What are examples of healthcare insurance and billing fraud?
Examples of health insurance and medical billing fraud are:
- Billing for services not actually performed
- “Upcoding,” or billing for a more expensive service than the one actually performed
- “Unbundling,” or billing each stage of a procedure as if it were a separate procedure
- Falsifying a patient’s diagnosis to justify procedures that aren’t medically necessary
- Accepting kickbacks for patient referrals
- Waiving patient co-pays or deductibles and over-billing the insurance carrier
What are the primary federal health care fraud laws?
The primary federal health care fraud laws are:
- The False Claims Act, 31 U.S.C. §§ 3729–3733
- The Anti-Kickback Statute, 42 U.S.C. § 1320a–7b(b)
- The Physician Self-Referral Law, 42 U.S.C. § 1395nn
- The Exclusion Authorities, 42 U.S.C. §§ 1320a–7, 1320c–5
- The Civil Monetary Penalties Law, 42 U.S.C. § 1320a–7a
- Criminal Health Care Fraud Statute, 18 U.S.C. §§ 1347, 1349
What is the False Claims Act?
The False Claims Act is a federal law that imposes civil penalties on persons that “knowingly” submit false or fraudulent claims for reimbursement to the federal government. Specific intent to defraud is not necessary to trigger a violation; rather, the “knowing” requirement can be met by (1) actual knowledge, (2) deliberate ignorance of the truth or falsity of information in the claim, or (3) reckless disregard for the truth or falsity of information in the claim. While this is the most common violation, the government can also pursue actions for reverse false claims, implied false certification, and conspiracy to violate the FCA. The FCA applies to all government contracts or submissions to the government for reimbursement except for tax claims.
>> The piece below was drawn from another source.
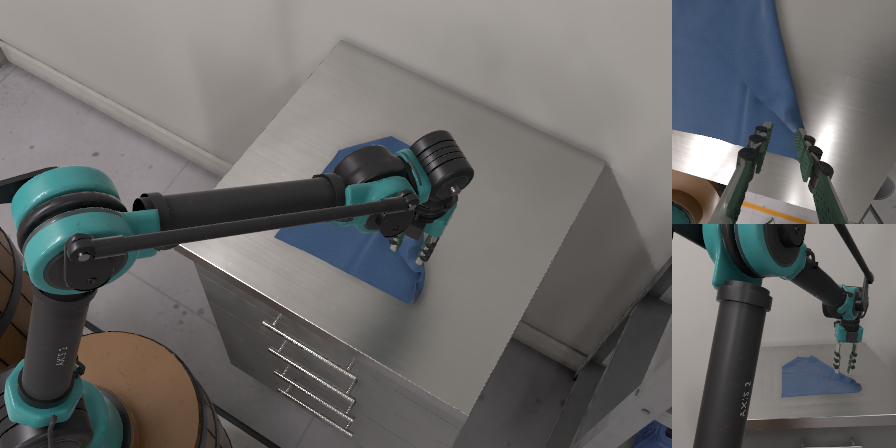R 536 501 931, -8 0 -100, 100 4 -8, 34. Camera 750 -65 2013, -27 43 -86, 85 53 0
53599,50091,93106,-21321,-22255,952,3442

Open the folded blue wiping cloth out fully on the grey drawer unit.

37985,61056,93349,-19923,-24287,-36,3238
Who can bring a False Claims Act action?
Two parties have the power to bring an action for violation of the Act: (1) the United States, and (2) qui tam relators. Qui tam relators are private parties that have direct knowledge of the fraud—that is, they did not acquire knowledge of the infringing activity through public disclosure, such as news reports. If the United States Department of Justice decides to pursue the cause of action after the qui tam relator files suit in federal court, then the qui tam relator may receive a share of the government’s monetary recovery against the violator.
What is the Stark Law?
The Stark law and its implementing regulations prohibit physician self-referrals for certain health services that may be paid for by Medicare or Medicaid. Under the Stark law, if (1) a physician (or an immediate family member of a physician) has a “financial relationship” with an entity, the physician may not make a referral to the entity for the furnishing of these health services for which payment may be made under Medicare or Medicaid, and (2) the entity may not bill the federal health care program or any individual or entity for services furnished pursuant to a prohibited referral. ACA, among other things, limits certain exceptions to the Stark law.
What are examples of healthcare coding violations?
Examples of healthcare coding violations (i.e., false coding) include intentional “upcoding” to utilize billing codes that reflect more severe illness or expensive treatment as well as the following examples:
- billing for services that not provided;
- billing for services that were not medically necessary;
- billing separately for services already included in a global fee
What does the Anti-Kickback Statute prohibit?
Under the federal anti-kickback statute, it is a felony for a person to knowingly and willfully offer, pay, solicit, or receive anything of value (i.e., “remuneration”) in return for a referral or to induce generation of business reimbursable under a federal health care program. The statute prohibits both the offer or payment of remuneration for patient referrals, as well as the offer or payment of anything of value in return for purchasing, leasing, ordering, or arranging for, or recommending the purchase, lease, or ordering of any item or service that is reimbursable by a federal health care program.